Referring to the concept of hybridmap used by a company, Armağan mentions that services reached an independent but not a separate point with the product. He then adds that in the projects they implement as Arman Design, they think about how to synthesize service and product design. Commenting on how a designer cannot make a living “by drawing a beautiful sketch, drawing a beautiful furniture or designing a great object” like an artist, Armağan claims that “There is a lot of transition under the word ‘design’. Although many design disciplines are not placed in the same pot, it is necessary to accept the pass-through between them. Therefore, in this field, service design and physical product design can never be disconnected from each other… Now [the designer] has to be integrated with everyone and must know the world, live and even be open to new visions.”

Zeynep Falay von Flitter adds on the topic: “The role of the designer is [changing] from an expert and [gradually] becoming a center which understands the needs of different stakeholders and brings these stakeholders together using empathy. We came to a completely different state than the subjects we learned at school. Strategic thinking and conceptual thinking are important. But empathy is very important. For more successful and customer-oriented services, we need to perceive such emotional expectations and gather information from different perspectives.”

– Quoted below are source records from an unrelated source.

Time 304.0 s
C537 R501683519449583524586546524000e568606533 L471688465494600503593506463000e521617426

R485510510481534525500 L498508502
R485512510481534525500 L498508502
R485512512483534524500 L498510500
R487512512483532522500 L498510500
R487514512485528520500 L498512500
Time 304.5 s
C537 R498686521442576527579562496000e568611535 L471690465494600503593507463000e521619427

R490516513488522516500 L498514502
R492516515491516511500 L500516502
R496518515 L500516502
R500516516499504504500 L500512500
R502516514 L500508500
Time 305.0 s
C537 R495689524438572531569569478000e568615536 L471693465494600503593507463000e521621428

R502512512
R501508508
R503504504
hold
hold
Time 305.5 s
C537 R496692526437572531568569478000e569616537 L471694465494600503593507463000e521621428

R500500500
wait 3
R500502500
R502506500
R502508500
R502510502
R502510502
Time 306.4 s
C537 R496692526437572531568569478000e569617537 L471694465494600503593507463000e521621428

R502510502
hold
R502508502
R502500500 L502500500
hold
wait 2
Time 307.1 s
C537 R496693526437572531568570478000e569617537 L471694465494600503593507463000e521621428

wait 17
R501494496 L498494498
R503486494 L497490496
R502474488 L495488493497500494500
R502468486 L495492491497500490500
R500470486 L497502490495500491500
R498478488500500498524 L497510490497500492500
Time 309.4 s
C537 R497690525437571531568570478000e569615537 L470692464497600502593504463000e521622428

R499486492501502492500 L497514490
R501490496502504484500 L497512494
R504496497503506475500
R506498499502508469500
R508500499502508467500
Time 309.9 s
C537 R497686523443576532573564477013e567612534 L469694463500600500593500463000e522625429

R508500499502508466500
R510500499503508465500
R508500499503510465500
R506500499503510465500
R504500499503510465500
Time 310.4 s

What are the Traits You Look For when You Hire a Young Designer?

Armağan declared that the formation of the designer was the most important thing in a 4-year university. He added that while his firm has criteria while hiring, one does not need to meet all these criteria. Here are Armağan’s expected qualifications:

Ability to think conceptually and describe, that is, to write after conceptual thinking. For Armağan, this is sometimes more important than drawing sketches.

Strategic thinking skills. This is about how someone tries to overcome a crisis.

Research. Armağan mentions how two students can be very different about research and how research methods should definitely be a subject taught in the university.

To be a great team player.

Self Motivation. Armağan expresses that the design agency he founded especially experiments this part with stress tests. For him, it is important for someone to boost their energy even at a point where they feel unsuccessful, and come to the conclusion even they have to deal with the matter from the beginning.

Importance of Customer Feedback

Pointing out that acting without considering customer feedback remained in the past, Armağan says that the decision based on the boss or a group of authorities, and not the customer, is also risky. Armağan adds that with the help of technologies we [now] have the chance to receive continuous feedback, adding that VR technology can also be used in this way. VR technology creates an important testing environment to experience large-scale objects. Armağan mentions that in Arman Design’s recent theme park project, [chosen] individuals test the elements of the park. He then adds that this is done not from a customer request but rather as a measure to reduce the risk.

The closing speech shows that Industrial Design 4.0, which is the topic of the talk, can be neither with product design nor service design. According to the speakers, the combination of these two disciplines will form the future of design.